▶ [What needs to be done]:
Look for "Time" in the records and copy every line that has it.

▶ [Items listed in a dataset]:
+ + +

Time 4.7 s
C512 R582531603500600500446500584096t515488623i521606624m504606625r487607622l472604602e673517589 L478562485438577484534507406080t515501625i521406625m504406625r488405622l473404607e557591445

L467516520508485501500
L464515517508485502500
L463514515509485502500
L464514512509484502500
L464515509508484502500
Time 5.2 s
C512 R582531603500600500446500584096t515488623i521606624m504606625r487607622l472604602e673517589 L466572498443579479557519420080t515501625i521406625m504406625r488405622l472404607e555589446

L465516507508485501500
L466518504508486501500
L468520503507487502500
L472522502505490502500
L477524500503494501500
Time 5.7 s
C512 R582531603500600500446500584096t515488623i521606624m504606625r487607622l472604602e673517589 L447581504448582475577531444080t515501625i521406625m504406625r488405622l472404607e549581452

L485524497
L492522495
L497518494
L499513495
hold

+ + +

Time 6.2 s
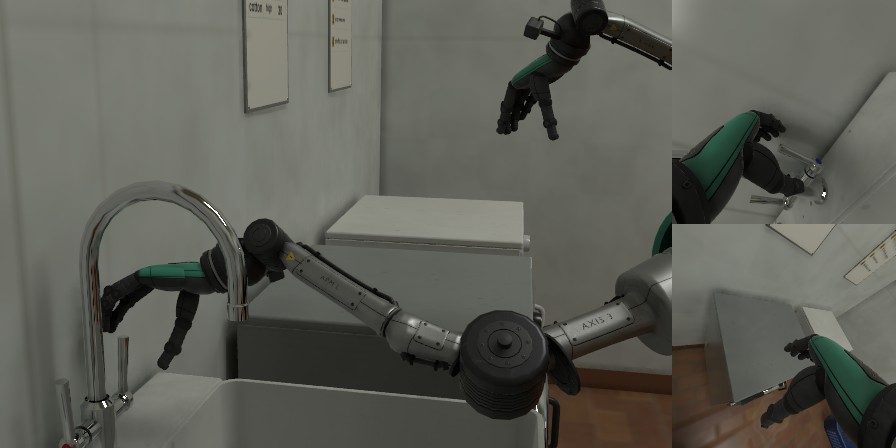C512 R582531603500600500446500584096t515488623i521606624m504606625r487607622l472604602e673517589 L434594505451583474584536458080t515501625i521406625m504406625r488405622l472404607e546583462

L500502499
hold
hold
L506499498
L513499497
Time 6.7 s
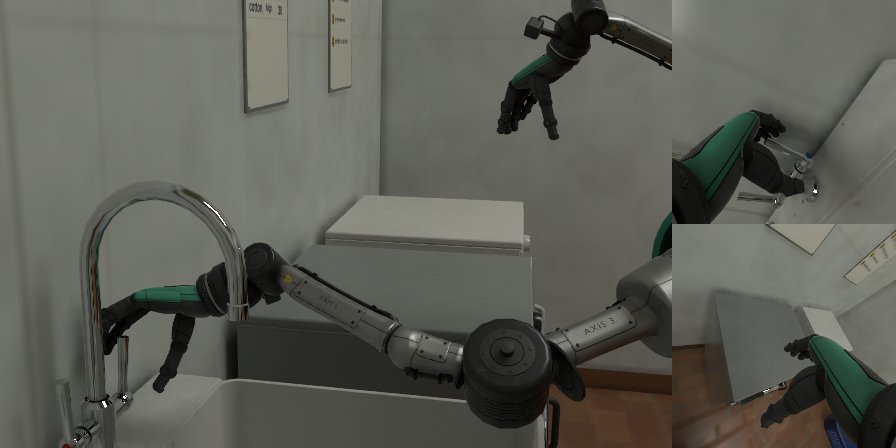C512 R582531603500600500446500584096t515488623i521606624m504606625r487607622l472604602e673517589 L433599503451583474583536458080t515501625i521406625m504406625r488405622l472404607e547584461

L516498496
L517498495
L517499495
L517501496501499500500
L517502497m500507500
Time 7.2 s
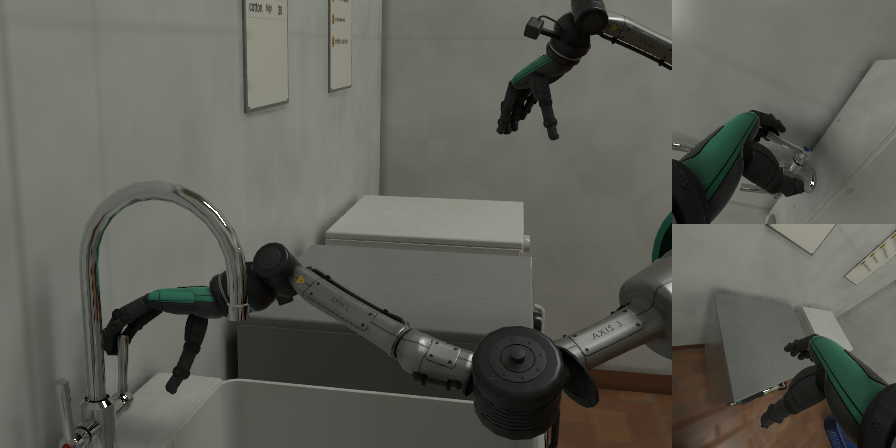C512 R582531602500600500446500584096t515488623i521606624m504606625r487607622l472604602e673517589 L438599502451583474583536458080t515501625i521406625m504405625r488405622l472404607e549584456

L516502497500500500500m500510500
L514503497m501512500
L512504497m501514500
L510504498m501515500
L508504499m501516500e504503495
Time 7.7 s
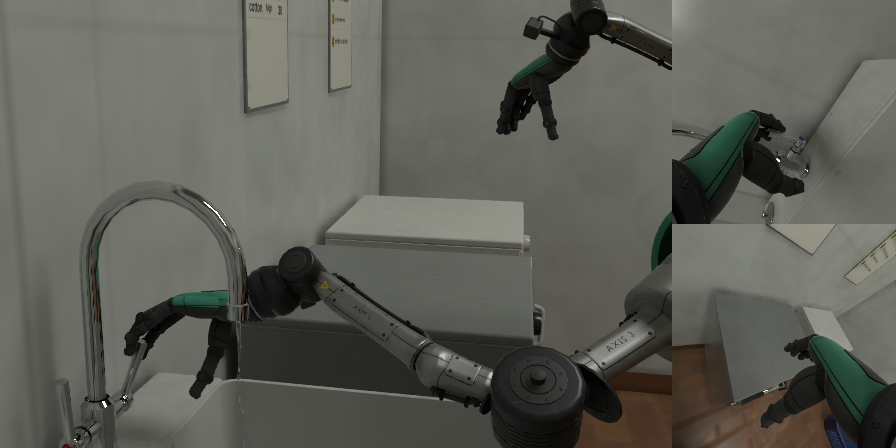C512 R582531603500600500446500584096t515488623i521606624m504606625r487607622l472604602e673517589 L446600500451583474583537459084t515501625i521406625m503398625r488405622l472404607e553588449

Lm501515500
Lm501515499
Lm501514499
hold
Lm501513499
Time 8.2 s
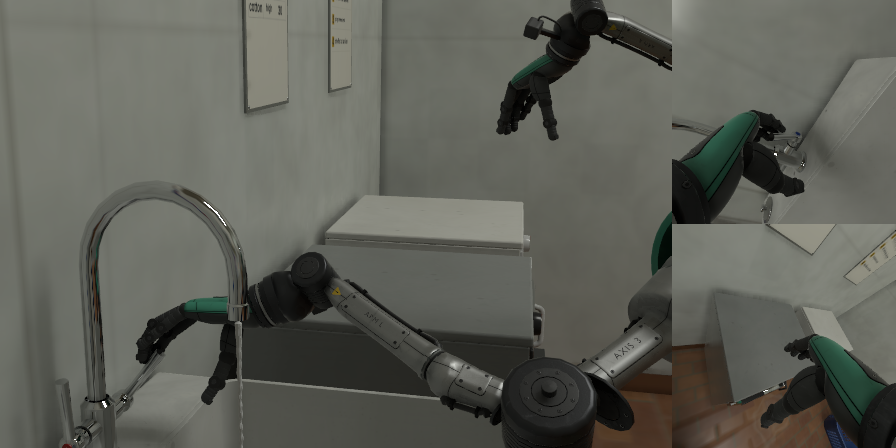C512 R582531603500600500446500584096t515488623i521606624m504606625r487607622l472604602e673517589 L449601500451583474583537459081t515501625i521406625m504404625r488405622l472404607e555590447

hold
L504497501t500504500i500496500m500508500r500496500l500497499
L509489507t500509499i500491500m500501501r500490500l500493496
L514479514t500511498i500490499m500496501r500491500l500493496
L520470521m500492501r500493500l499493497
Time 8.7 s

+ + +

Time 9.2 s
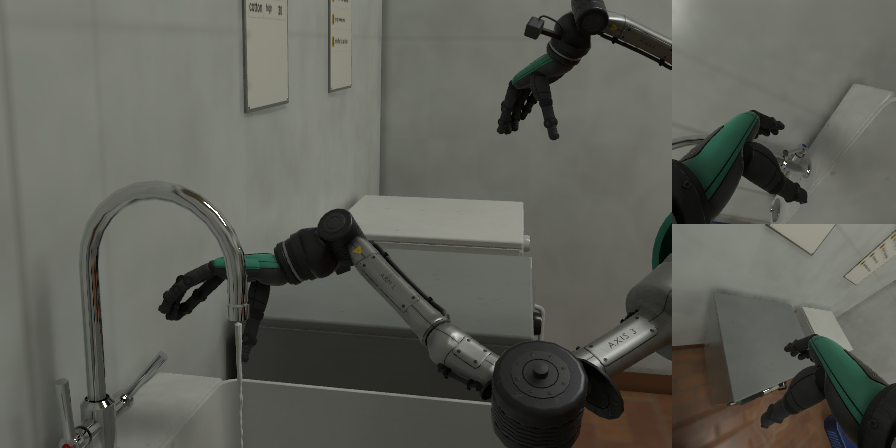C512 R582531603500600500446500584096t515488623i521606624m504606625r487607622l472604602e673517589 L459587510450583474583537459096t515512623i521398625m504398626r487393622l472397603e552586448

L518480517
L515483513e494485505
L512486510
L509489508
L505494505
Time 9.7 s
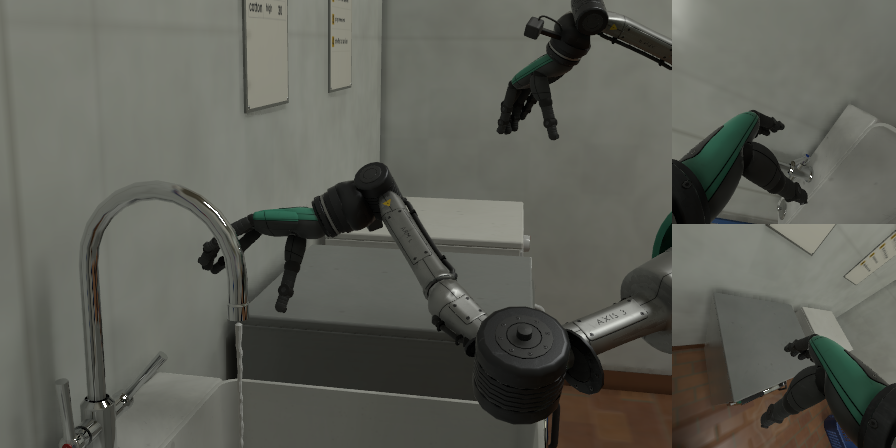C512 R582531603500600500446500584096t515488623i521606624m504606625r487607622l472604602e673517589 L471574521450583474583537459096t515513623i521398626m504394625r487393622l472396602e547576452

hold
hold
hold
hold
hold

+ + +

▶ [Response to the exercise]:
Time 4.7 s
Time 5.2 s
Time 5.7 s
Time 6.2 s
Time 6.7 s
Time 7.2 s
Time 7.7 s
Time 8.2 s
Time 8.7 s
Time 9.2 s
Time 9.7 s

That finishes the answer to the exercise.